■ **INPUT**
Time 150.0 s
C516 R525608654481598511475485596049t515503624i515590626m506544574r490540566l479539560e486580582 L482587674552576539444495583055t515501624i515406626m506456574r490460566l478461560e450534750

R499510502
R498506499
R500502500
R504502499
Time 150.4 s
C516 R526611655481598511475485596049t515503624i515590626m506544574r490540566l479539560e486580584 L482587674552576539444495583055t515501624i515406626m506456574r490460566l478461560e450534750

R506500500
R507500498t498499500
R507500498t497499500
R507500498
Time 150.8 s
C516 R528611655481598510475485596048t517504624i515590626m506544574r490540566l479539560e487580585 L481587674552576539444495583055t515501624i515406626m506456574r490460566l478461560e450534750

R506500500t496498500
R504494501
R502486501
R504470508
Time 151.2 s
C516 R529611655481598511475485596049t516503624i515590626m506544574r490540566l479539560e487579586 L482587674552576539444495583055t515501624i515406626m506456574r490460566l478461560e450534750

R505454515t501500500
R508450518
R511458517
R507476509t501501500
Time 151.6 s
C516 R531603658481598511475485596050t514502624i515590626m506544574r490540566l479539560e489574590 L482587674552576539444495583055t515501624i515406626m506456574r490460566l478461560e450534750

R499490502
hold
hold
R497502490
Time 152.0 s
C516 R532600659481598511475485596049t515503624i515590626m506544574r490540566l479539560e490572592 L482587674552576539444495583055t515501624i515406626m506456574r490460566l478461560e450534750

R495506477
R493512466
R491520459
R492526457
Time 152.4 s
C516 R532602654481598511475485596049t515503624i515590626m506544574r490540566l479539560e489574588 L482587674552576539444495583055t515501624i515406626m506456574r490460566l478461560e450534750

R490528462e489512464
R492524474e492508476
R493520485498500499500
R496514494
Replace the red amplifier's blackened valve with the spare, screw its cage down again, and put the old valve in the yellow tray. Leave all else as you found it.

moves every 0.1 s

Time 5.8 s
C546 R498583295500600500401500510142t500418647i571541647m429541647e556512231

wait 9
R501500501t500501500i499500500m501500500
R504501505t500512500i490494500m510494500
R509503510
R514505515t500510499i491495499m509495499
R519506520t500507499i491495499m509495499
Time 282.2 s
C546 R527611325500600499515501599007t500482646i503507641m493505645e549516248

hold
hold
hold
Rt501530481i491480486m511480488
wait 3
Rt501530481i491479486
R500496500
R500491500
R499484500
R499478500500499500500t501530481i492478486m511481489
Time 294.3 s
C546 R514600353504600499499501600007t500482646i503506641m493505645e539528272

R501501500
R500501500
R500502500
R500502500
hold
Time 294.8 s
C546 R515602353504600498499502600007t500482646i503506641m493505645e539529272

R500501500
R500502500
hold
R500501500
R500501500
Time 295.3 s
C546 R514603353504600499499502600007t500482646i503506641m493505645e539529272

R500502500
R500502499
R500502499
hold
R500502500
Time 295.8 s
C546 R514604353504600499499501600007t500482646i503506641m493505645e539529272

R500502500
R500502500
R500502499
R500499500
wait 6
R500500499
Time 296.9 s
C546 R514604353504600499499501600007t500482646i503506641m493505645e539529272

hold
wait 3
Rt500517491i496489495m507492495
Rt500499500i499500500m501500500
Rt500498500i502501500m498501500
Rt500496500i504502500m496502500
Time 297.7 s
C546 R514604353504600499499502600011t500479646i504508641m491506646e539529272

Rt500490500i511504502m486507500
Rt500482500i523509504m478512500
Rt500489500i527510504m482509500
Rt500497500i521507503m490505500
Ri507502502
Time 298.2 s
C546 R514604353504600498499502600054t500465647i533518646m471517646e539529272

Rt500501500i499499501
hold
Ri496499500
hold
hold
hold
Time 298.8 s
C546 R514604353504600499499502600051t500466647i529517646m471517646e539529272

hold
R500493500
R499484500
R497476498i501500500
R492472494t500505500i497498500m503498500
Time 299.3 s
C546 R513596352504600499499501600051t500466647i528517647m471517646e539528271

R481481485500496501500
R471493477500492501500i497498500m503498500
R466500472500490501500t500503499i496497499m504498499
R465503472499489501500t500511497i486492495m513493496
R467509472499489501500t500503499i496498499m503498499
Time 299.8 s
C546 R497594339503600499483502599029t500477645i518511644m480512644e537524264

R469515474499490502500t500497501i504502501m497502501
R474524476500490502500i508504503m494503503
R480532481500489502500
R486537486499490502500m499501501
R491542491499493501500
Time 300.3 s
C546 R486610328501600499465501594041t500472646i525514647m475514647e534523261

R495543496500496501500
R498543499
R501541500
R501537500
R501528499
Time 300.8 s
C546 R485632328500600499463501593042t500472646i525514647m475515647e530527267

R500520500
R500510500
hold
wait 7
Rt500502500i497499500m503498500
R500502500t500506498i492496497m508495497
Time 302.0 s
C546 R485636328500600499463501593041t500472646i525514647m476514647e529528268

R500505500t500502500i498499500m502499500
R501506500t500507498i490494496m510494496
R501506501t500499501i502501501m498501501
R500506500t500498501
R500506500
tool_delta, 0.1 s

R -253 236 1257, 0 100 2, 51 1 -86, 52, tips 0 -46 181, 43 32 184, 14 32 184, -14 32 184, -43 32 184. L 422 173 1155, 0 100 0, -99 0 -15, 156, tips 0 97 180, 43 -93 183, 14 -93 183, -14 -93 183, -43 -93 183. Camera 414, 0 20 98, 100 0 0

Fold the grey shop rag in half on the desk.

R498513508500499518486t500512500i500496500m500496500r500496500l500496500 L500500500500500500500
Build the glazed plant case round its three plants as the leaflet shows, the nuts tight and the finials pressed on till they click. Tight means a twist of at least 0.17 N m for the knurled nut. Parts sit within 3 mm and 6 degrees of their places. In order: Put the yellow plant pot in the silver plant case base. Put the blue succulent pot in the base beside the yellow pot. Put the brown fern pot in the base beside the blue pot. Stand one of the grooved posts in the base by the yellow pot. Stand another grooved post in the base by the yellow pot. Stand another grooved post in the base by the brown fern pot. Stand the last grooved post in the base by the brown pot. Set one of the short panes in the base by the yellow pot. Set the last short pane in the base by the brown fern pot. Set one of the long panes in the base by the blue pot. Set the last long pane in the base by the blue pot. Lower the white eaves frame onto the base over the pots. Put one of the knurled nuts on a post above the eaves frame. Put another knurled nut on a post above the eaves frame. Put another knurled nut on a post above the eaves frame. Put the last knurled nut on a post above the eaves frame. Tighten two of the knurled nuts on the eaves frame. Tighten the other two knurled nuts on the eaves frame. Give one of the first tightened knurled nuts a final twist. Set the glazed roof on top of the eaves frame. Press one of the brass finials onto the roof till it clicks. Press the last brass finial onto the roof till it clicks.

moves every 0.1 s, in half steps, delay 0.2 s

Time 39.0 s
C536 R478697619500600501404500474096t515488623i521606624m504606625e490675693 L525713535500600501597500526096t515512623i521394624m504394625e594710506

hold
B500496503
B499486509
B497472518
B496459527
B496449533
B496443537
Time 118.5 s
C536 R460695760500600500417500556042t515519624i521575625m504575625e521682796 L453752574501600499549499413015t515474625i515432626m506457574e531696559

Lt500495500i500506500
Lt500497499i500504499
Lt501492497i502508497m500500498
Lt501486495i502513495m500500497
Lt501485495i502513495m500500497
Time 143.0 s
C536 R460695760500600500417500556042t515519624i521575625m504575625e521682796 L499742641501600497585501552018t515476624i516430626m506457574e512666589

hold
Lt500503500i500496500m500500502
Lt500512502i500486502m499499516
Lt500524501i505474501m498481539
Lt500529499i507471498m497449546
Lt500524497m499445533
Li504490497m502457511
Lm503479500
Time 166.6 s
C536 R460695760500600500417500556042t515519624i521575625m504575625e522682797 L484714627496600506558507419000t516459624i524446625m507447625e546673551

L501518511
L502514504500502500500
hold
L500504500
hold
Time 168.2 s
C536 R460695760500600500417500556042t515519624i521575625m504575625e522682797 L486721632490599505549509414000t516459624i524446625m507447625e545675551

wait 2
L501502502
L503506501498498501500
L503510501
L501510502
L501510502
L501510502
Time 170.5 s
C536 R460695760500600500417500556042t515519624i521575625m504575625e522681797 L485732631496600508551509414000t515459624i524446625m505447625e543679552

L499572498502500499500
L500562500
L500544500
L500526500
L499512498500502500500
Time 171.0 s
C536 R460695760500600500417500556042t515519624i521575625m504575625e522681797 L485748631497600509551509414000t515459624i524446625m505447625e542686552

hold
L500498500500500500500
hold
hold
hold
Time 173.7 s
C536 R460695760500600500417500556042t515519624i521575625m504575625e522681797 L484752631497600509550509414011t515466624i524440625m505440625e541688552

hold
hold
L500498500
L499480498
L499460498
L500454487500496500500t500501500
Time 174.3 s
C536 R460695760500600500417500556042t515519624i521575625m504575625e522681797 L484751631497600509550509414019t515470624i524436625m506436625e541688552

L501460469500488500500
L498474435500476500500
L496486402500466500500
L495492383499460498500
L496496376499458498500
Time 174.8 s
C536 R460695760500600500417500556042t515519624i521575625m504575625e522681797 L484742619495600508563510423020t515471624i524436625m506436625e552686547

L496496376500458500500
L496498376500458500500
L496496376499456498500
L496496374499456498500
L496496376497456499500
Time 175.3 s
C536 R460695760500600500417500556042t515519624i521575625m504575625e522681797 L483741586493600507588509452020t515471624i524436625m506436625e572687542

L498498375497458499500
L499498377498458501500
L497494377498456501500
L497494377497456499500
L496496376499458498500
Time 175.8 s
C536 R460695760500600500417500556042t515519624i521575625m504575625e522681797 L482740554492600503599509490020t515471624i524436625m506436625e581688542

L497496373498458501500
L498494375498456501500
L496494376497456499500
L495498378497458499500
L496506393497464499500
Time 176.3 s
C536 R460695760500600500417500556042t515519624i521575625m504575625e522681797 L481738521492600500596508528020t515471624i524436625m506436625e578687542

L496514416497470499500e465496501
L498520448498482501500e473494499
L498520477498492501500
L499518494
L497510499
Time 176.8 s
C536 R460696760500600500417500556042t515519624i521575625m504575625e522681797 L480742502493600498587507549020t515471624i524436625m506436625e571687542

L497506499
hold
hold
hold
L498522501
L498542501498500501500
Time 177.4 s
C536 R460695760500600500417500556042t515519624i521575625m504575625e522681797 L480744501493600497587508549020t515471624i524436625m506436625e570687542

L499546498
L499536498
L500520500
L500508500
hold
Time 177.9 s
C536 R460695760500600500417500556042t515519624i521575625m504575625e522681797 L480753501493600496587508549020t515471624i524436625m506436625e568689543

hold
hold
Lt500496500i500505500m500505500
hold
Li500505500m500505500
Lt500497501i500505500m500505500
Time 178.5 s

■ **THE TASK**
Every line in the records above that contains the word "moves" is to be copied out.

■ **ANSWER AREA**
moves every 0.1 s
moves every 0.1 s, in half steps, delay 0.2 s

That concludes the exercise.